Two weeks after I got the promotion I'd worked toward for three years, I found myself crying in my car.
It made no sense. This was what I wanted. I'd celebrated. I'd posted about it. I'd called my parents.
I was happy.
So why did I feel like I'd lost something?
It took me weeks to name it: I was grieving.
Not the old job, exactly. But the version of myself who did that job. The identity I'd built over years. The rhythms I'd grown comfortable with. The relationships that wouldn't be the same now.
I was grieving the old normal — even though I'd chosen to leave it.
Here's what nobody tells you: Every transition involves loss. Even the joyful ones. Even the ones you choose.
You don't just grieve people who die. You grieve:
- Jobs you leave (even toxic ones)
- Identities you outgrow (even ones that felt too small)
- Bodies that change (even when you're getting healthier)
- Dreams you release (even when you're choosing better ones)
- Versions of yourself you can't go back to (even when you're becoming who you're meant to be)
And when grief shows up in these unexpected places, most of us don't know what to do with it.
In this episode, we explore:
✨ Why every transition begins with an ending (William Bridges' framework)
✨ Understanding "ambiguous loss" — grief that lacks clarity or cultural recognition (Dr. Pauline Boss)
✨ Why grief shows up in unexpected places: empty nests, career changes, recovery, geographic moves, health diagnoses, relationship evolutions
✨ How families and teams resist acknowledging grief during "positive" transitions
✨ The power of naming: "I'm excited about what's next AND I'm sad about what's ending"
✨ Holding the "both/and" — why emotional complexity is healthier than forced positivity
✨ Creating rituals of closure when there's no funeral, no casserole brigade, no culturally sanctioned grieving period
✨ Scripts for naming loss:
- To yourself: "I'm allowed to grieve this, even though I chose it"

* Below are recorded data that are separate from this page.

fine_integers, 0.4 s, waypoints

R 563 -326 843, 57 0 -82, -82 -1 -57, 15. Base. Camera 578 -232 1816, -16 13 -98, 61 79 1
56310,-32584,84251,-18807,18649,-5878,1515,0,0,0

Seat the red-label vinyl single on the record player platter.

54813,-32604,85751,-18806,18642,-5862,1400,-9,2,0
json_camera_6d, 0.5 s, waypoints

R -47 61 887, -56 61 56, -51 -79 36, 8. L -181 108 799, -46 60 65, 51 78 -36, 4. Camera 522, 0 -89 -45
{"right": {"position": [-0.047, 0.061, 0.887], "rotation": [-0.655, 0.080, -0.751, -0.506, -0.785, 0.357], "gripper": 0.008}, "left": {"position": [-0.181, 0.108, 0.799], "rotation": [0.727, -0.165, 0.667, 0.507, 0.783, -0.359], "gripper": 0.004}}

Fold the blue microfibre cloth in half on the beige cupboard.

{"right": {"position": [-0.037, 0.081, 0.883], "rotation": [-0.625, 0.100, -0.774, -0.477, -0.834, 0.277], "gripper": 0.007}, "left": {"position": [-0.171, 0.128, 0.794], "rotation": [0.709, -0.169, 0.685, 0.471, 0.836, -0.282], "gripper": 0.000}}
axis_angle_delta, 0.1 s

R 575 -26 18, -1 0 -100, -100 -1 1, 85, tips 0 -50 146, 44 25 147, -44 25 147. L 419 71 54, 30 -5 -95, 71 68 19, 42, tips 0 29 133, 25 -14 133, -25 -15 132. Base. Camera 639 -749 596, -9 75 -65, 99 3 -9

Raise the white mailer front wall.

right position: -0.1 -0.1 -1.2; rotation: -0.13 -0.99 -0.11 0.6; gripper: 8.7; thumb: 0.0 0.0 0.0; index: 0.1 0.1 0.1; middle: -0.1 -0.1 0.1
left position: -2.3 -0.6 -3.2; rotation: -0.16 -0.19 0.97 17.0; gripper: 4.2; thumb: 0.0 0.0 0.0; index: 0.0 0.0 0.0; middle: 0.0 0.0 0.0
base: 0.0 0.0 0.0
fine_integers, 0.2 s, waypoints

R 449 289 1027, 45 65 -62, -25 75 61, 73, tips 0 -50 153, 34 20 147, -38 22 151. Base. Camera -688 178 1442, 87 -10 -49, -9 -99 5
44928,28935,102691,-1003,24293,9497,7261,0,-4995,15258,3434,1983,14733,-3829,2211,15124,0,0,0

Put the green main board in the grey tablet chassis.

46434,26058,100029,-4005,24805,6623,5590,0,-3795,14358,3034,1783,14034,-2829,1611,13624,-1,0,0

- To others: "I need you to make space for both my excitement and my sadness"
- When people minimize your grief: "I'm not stuck — I'm processing. There's a difference."

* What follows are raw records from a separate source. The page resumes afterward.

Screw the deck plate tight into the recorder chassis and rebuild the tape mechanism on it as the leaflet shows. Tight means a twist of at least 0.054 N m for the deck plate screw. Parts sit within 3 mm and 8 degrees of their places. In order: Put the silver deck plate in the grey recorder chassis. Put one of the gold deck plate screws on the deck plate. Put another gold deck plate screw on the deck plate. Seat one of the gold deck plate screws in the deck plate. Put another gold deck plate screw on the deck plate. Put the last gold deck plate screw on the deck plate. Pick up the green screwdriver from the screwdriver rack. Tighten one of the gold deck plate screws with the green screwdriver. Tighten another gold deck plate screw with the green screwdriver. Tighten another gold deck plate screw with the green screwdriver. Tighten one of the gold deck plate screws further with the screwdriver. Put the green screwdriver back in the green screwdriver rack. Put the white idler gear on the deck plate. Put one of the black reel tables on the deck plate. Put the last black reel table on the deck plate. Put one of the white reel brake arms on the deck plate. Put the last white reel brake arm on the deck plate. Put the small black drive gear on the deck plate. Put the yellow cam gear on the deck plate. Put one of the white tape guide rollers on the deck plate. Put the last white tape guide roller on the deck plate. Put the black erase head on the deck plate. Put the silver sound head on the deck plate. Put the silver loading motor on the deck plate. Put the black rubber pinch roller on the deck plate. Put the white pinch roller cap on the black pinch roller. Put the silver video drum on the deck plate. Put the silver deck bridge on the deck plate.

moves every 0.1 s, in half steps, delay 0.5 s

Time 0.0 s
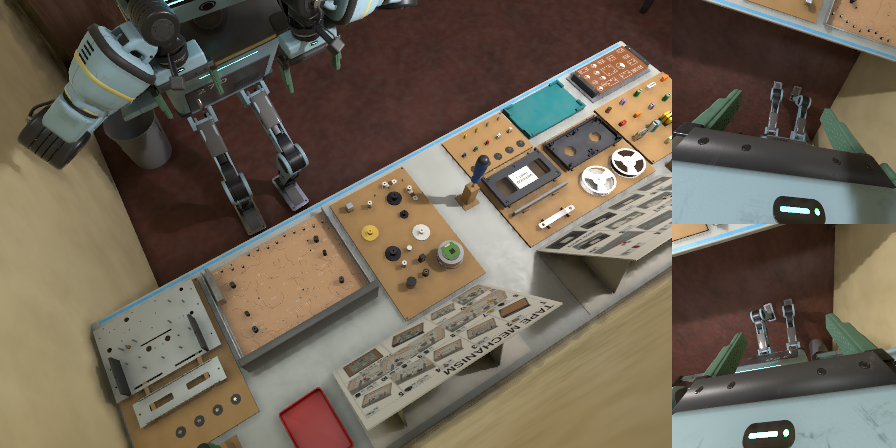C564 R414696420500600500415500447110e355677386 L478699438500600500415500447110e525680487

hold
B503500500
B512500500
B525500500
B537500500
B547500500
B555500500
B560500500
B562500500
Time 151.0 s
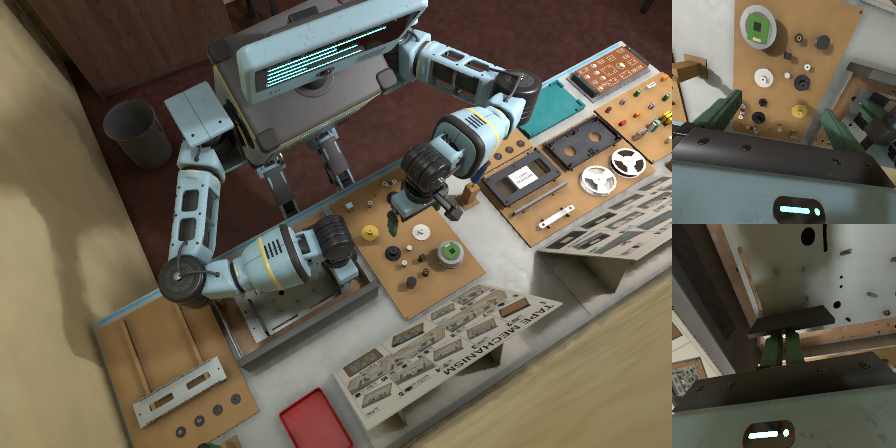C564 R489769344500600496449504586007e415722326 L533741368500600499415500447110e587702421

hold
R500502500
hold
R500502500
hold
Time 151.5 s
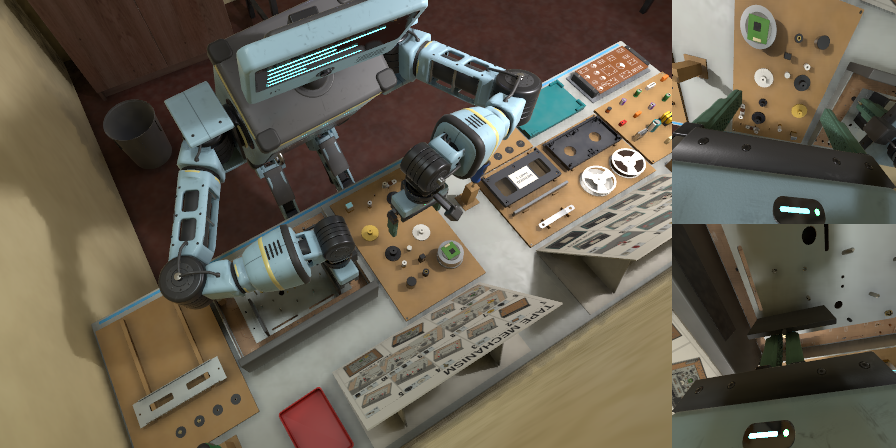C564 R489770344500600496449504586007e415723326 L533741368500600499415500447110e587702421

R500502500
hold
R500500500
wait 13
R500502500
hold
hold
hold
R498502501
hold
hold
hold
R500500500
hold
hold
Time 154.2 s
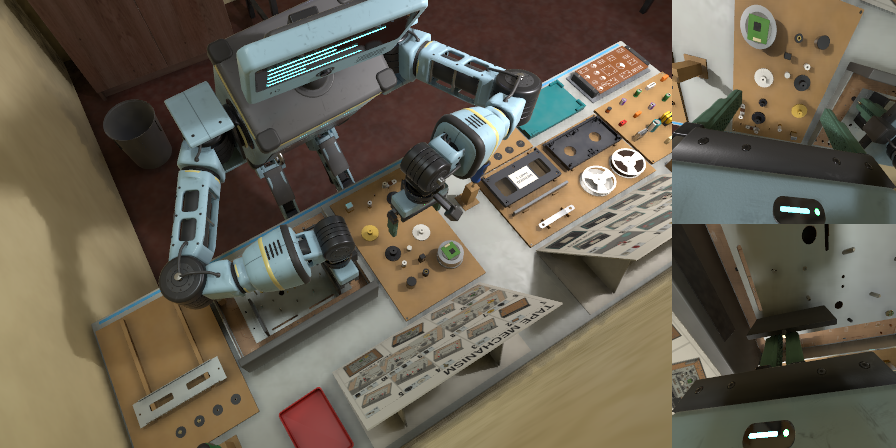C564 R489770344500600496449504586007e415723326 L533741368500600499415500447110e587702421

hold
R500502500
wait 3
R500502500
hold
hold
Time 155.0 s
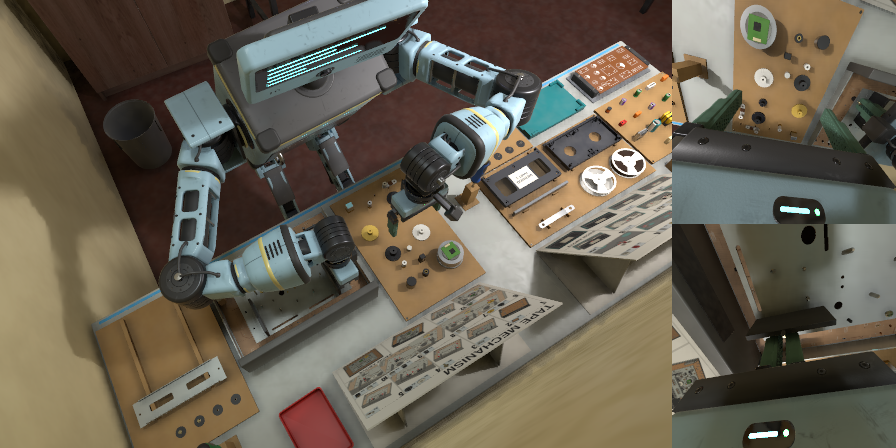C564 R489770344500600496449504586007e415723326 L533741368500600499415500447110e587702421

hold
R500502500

✨ What healthy grieving during transition actually looks like (spoiler: it's not staying stuck)
This isn't about wallowing in the past. It's about clearing space for the future.
Because you can't build a new normal on top of an ungrieved old one. You have to honor what was before you can fully embrace what's next.
Drawing on research from Dr. Pauline Boss (ambiguous loss), Dr. Susan David (emotional agility), Dr. Kenneth Doka (disenfranchised grief), Dr. James Pennebaker (expressive writing), and Dr. William Bridges (transitions).